I started work on New Zealand’s Alpine grasshoppers in 2008 with my summer studentship. This group taxonomically suffers from over-splitting and I have shown how some described and putative species are not phenotypically or genetically distinct from a more widespread species. But most of my work is focusing on the hybridisation between a very locally distinct species that occurs only in and around Alexandra (Central Otago). This species, Siguas childi, is phenotypically distinctive but genetically shows intensive hybridisation with the more wide spread species, Sigaus australis (Trewick 2008). These two species are in complete sympatry with each other and the local species, S. childi, has become a conservation concern in recent years with fears that it may go extinct. We have found that although genetically S. childi often shares more similar DNA with an S. australis than an S. childi phenotypically the two species fall into two very distinct clusters with no phenotypic hybrids. This may be an example of speciation occurring in the presence of intensive gene flow.
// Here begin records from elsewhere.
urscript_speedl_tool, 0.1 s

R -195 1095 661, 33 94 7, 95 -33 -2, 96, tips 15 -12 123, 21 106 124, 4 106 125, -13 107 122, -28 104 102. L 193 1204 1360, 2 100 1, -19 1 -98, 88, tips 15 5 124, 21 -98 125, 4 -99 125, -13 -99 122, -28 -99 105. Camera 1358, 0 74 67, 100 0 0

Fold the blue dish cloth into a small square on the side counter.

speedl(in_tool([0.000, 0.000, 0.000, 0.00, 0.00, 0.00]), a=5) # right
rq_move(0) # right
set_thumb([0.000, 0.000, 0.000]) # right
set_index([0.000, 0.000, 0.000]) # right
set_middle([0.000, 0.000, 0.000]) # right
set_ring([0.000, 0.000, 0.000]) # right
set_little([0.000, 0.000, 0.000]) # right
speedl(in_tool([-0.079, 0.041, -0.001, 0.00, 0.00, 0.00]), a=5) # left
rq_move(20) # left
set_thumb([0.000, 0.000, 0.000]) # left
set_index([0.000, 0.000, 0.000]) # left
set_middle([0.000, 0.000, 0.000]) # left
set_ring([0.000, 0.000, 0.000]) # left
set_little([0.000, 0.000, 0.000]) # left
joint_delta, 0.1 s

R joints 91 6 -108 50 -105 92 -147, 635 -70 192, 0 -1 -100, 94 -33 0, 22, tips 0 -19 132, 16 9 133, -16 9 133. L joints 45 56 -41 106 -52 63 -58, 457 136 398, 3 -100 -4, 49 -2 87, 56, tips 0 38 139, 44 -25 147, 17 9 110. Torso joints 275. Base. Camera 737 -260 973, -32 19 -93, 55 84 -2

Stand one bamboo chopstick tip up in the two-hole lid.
Whilst researching the use of molecular evolution to study speciation and biogeographic patterns I have also become interested in the recent use of molecular evolution in studies examining the Latitudinal Biodiversity Gradient (LBG).  The LBG is on of the most striking global biogeographic patterns. Molecular data has been used to examine the ‘evolutionary speed hypothesis’, which suggests that species are evolving faster in the tropics (Rohde 1992). There is a well documented skew in rates of molecular evolution that favours faster rates in the tropics yet there is no consensus as to what drives this skew and whether or not this skew is enough to explain the gradient (Gillman, Keeling et al. 2009; Wright, Gillman et al. 2010). I have identified several problems with this hypothesis. Firstly there has been many different ideas as to what drives this difference in rate of molecular evolution: population size, metabolic rates, generation time and, UV exposure. Yet each of these drivers is plagued with challenges and differing opinions. However perhaps the largest problem with using molecular data to explain the increase in species diversity towards the tropics is in the inability to find conclusive evidence that changes in molecular evolution can in fact drive changes in speciation rates itself. There is evidence which has shown the reverse effect (termed punctuated evolution) (Venditti and Pagel 2010). Without this link any difference in molecular evolutionary rates will always fail to explain the gradient. I intend to use a large and comprehensive data set to examine some of these issues to try and shed more light on the subject. Research on the gradient involves comparison of species diversity, population biology and rates of molecular evolution in temperate and tropical sister lineages.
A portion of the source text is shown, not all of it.